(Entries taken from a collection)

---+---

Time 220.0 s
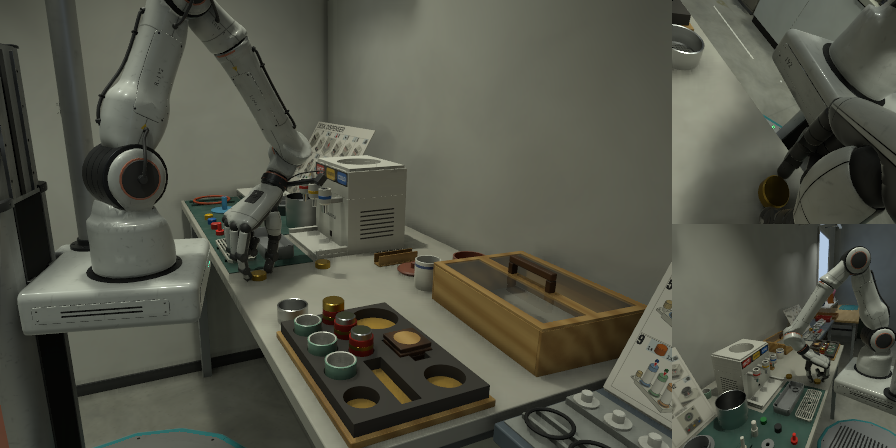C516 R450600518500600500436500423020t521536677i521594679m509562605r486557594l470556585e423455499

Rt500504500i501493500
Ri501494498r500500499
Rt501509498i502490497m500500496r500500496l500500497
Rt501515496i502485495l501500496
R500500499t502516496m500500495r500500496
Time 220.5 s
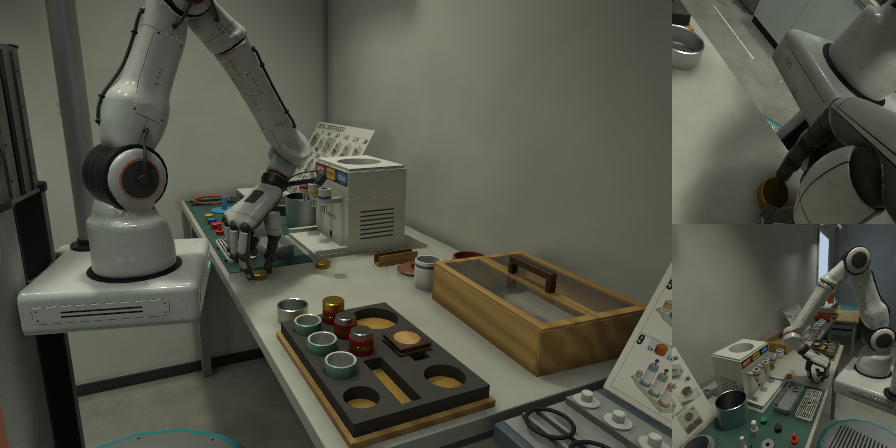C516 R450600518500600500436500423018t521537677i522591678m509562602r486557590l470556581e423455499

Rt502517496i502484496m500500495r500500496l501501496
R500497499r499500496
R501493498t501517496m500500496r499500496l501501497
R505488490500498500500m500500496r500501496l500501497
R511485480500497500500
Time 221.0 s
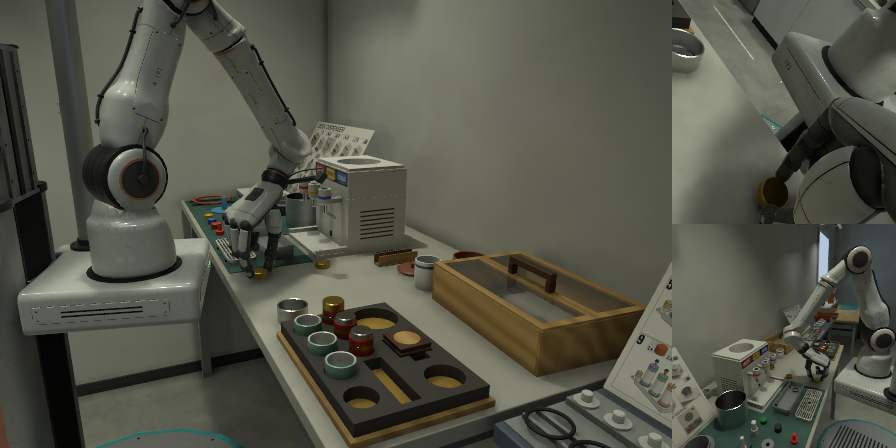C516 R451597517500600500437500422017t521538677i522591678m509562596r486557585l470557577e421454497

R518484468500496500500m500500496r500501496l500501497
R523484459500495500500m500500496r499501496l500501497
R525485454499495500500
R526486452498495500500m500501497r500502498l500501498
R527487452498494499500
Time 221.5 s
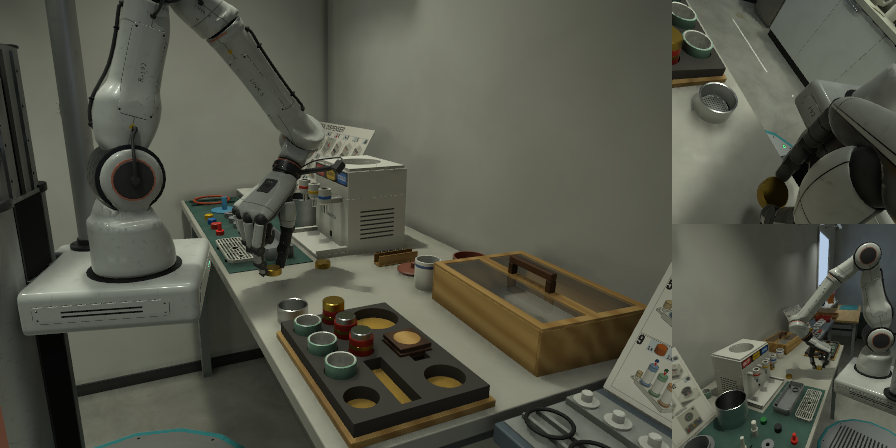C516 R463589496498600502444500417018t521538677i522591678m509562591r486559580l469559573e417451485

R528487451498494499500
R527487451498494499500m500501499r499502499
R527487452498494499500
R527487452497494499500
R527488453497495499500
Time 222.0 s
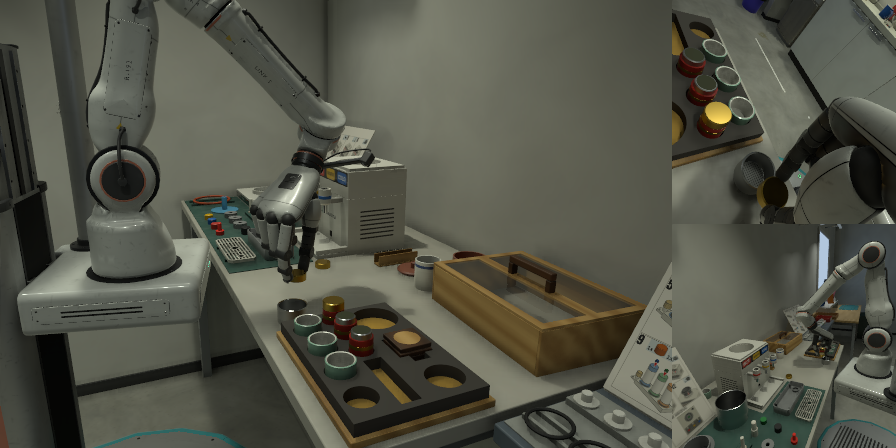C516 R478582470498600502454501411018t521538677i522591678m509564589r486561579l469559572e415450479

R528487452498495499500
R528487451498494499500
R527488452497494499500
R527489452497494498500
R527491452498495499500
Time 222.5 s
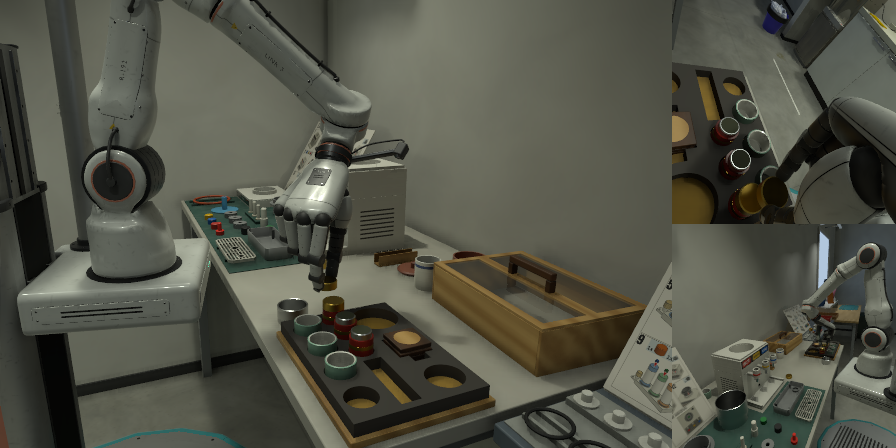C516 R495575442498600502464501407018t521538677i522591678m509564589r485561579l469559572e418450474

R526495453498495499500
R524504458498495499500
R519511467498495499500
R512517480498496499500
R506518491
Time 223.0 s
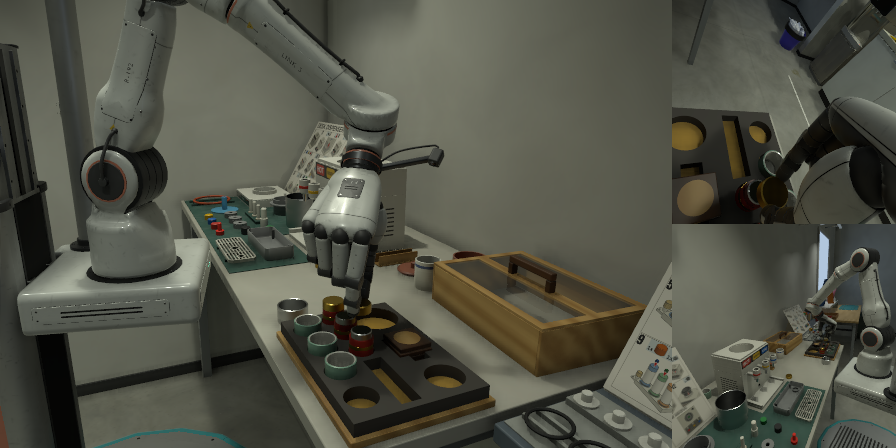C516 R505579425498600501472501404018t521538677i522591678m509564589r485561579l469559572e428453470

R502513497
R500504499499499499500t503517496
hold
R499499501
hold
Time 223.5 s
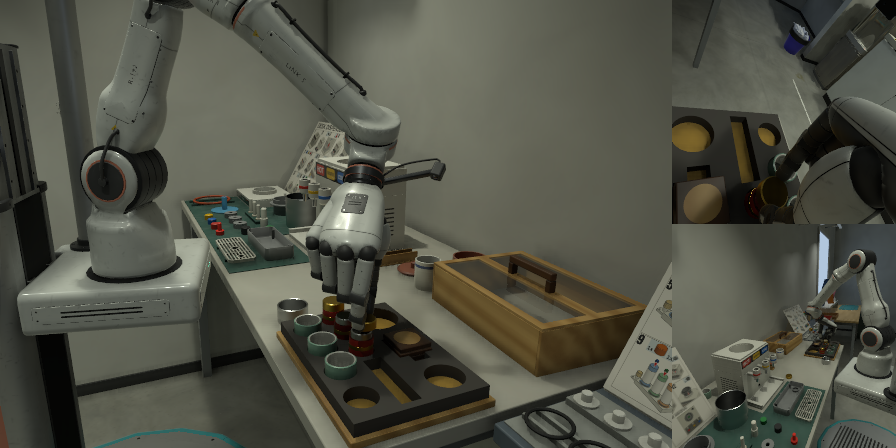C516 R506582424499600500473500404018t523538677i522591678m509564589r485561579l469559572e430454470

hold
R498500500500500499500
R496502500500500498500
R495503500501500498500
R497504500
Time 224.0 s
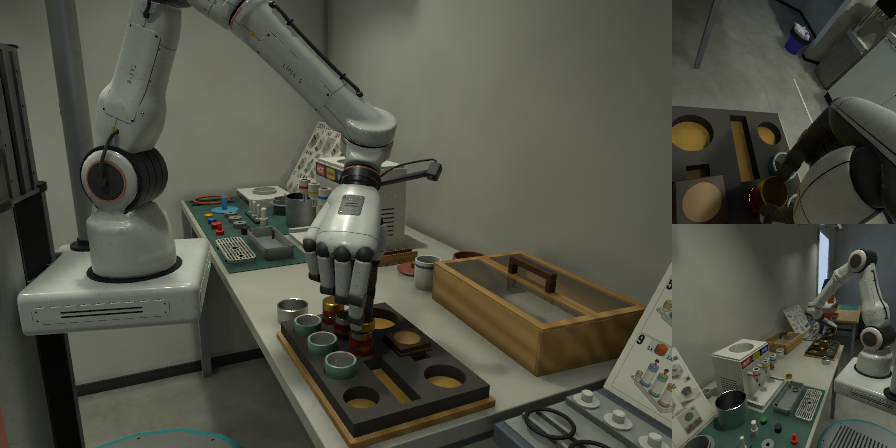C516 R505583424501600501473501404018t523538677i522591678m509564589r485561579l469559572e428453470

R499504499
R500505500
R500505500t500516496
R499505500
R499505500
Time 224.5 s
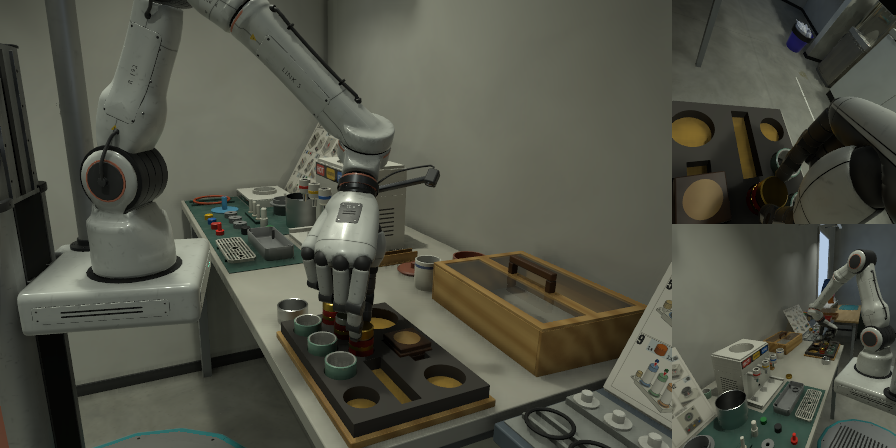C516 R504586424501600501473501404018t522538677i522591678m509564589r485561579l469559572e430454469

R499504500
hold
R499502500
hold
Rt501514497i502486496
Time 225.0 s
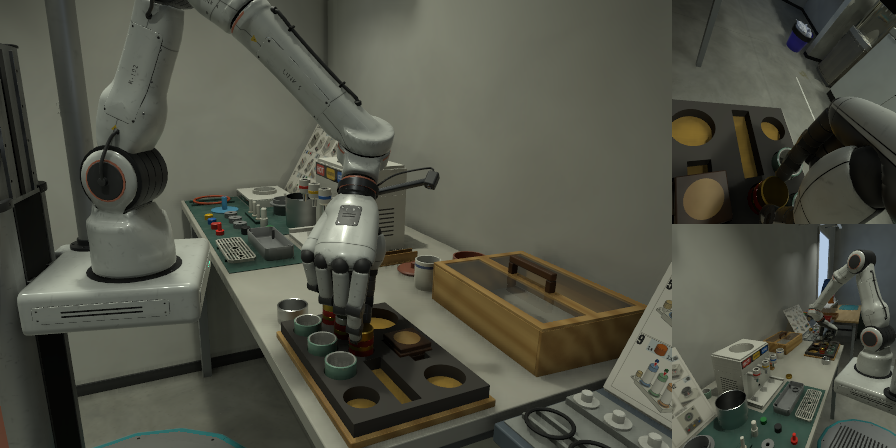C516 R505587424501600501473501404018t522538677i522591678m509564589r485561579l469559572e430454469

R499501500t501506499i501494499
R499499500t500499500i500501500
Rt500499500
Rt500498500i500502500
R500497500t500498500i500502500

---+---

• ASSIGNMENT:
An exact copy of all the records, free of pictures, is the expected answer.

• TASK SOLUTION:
Time 220.0 s
C516 R450600518500600500436500423020t521536677i521594679m509562605r486557594l470556585e423455499

Rt500504500i501493500
Ri501494498r500500499
Rt501509498i502490497m500500496r500500496l500500497
Rt501515496i502485495l501500496
R500500499t502516496m500500495r500500496
Time 220.5 s
C516 R450600518500600500436500423018t521537677i522591678m509562602r486557590l470556581e423455499

Rt502517496i502484496m500500495r500500496l501501496
R500497499r499500496
R501493498t501517496m500500496r499500496l501501497
R505488490500498500500m500500496r500501496l500501497
R511485480500497500500
Time 221.0 s
C516 R451597517500600500437500422017t521538677i522591678m509562596r486557585l470557577e421454497

R518484468500496500500m500500496r500501496l500501497
R523484459500495500500m500500496r499501496l500501497
R525485454499495500500
R526486452498495500500m500501497r500502498l500501498
R527487452498494499500
Time 221.5 s
C516 R463589496498600502444500417018t521538677i522591678m509562591r486559580l469559573e417451485

R528487451498494499500
R527487451498494499500m500501499r499502499
R527487452498494499500
R527487452497494499500
R527488453497495499500
Time 222.0 s
C516 R478582470498600502454501411018t521538677i522591678m509564589r486561579l469559572e415450479

R528487452498495499500
R528487451498494499500
R527488452497494499500
R527489452497494498500
R527491452498495499500
Time 222.5 s
C516 R495575442498600502464501407018t521538677i522591678m509564589r485561579l469559572e418450474

R526495453498495499500
R524504458498495499500
R519511467498495499500
R512517480498496499500
R506518491
Time 223.0 s
C516 R505579425498600501472501404018t521538677i522591678m509564589r485561579l469559572e428453470

R502513497
R500504499499499499500t503517496
hold
R499499501
hold
Time 223.5 s
C516 R506582424499600500473500404018t523538677i522591678m509564589r485561579l469559572e430454470

hold
R498500500500500499500
R496502500500500498500
R495503500501500498500
R497504500
Time 224.0 s
C516 R505583424501600501473501404018t523538677i522591678m509564589r485561579l469559572e428453470

R499504499
R500505500
R500505500t500516496
R499505500
R499505500
Time 224.5 s
C516 R504586424501600501473501404018t522538677i522591678m509564589r485561579l469559572e430454469

R499504500
hold
R499502500
hold
Rt501514497i502486496
Time 225.0 s
C516 R505587424501600501473501404018t522538677i522591678m509564589r485561579l469559572e430454469

R499501500t501506499i501494499
R499499500t500499500i500501500
Rt500499500
Rt500498500i500502500
R500497500t500498500i500502500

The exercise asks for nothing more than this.